Notice I didn’t modify the name of the retry header. Recall that the openai SDK looks for retry-after so if you modify this header you won’t get the benefit of the SDK’s retry logic. My advice is keep this as the default.

When I send the Chat Completion request to APIM, I get back the response headers below which includes the two new headers x-apim-remaining-tokens and x-apim-tokens-consumed which show my request consumed 22 of the 1K TPM I’ve been allotted. Notice how this is keeping track of exact number of tokens being used vs how the service natively will feed of the max_tokens parameter which is a nice improvement.

Once I exhaust my 1K TPM, I’m hit with a 429 and a retry-after header. The SDK will execute its retry logic and wait the amount of time in the retry logic. This is why you shouldn’t muck with the header name.

Very cool right? You are now saved from a convoluted solution of dedicated AOAI instances or an insanely complex APIM policy snippet.

Before I close this out I want to show one more interesting “feature” I ran into when I was testing. In my environment I’m using a load balanced pool backend where I have 4 AOAI instances stretched across multiple regions and a circuit breaker to bounce to temporarily remove pool members if they 429. When I was doing testing for this post I noticed an interesting behavior of APIM when one of the pool members begins to 429.

In the image below I purposely went over the AOAI instance backend quota to trigger the pool member’s rate limiting. Notice how I receive a 429 with the Retry-After is set to 86,400 seconds which is the number of seconds in a day. It seems like the load balanced pool will shoot this value back when a pool member 429s. Recall again the behavior or the openai SDK which ignores retry-after greater than 60 second. This means the SDK will execute its own shorter timer making for a quick retry. Whether the PG designed this with the openai SDK behavior’s in mind, I don’t know, but it worked out well either way.

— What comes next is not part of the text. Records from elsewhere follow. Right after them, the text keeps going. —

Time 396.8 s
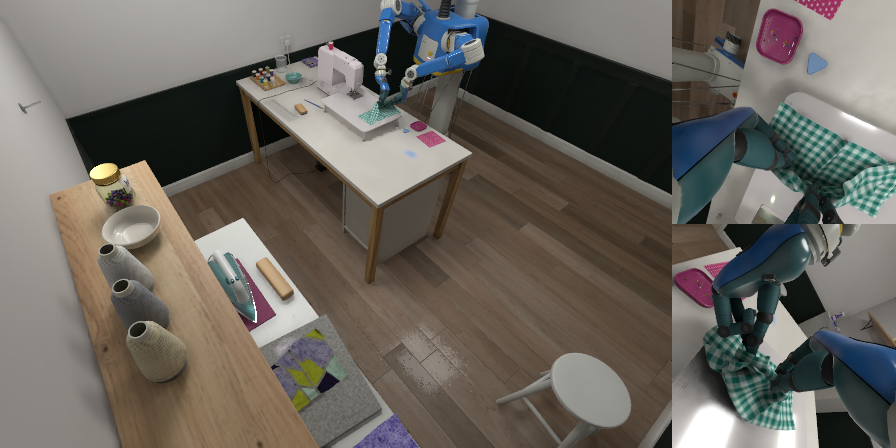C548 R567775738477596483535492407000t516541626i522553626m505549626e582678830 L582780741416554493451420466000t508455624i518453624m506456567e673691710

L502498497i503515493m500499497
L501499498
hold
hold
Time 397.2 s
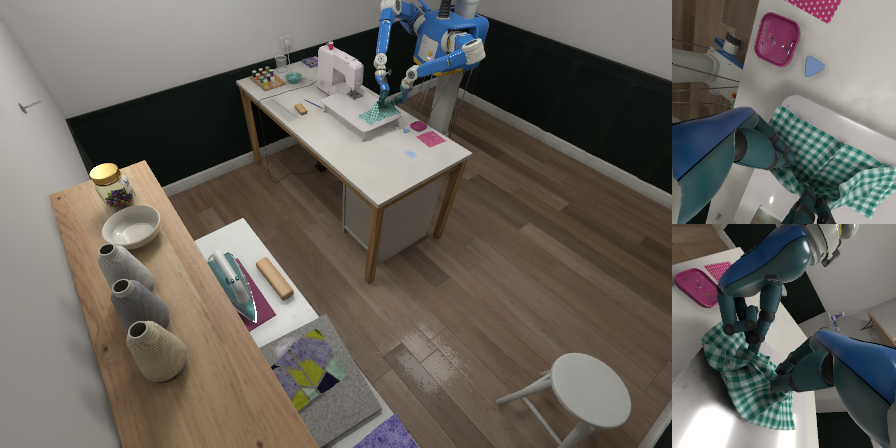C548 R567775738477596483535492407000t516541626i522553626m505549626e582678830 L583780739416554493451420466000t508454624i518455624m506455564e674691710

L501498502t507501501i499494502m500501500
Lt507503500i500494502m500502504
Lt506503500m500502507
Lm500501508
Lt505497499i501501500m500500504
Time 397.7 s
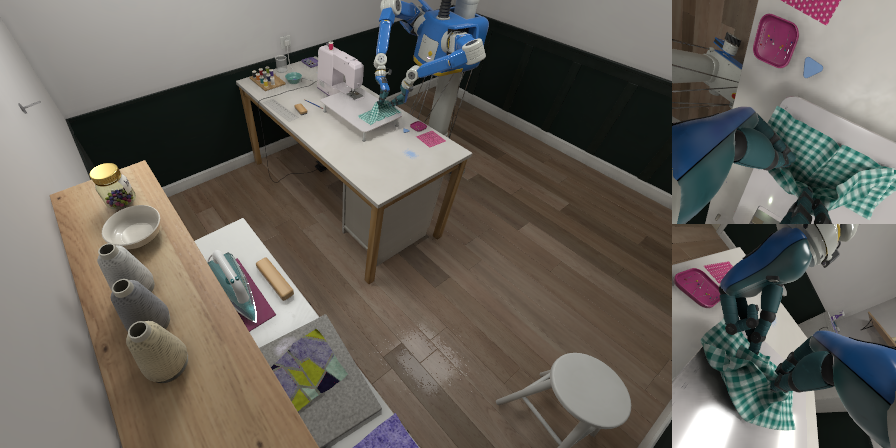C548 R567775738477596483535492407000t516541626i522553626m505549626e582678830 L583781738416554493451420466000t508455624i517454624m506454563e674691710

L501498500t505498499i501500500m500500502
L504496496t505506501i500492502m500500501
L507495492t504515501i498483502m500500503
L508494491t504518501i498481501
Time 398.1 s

Rate limited by AOAI instance behind a load balancing APIM backend

That about completes this post. Your key takeaways today are:

  • If you’re using request rate limiting or something more convoluted like dedicating AOAI instances to handle rate limiting across applications, plan to move to using the token-based rate limiting policy in APIM.
  • Be careful with what you’re setting the max_tokens parameter to when you call the models because setting too high can trigger the AOAI instance rate limiting even though you haven’t exhausted the TPM set in the token rate limiting APIM policy.
  • Don’t mess with the retry-after header in your token rate limiting policy if you’re using the openai SDK. If you do you’ll have to come up with your own retry logic.
  • Ensure you set the remaining-tokens-header-name and tokens-consumed-header-name so it’s easily identified which rate limit is affecting an application.
  • Be aware that in my testing the tokens-consumed returned by the token rate limiting policy didn’t account for completion tokens when it was a streaming Chat Completion. You’ll still need to be creative to calculating streaming token usage for chargeback.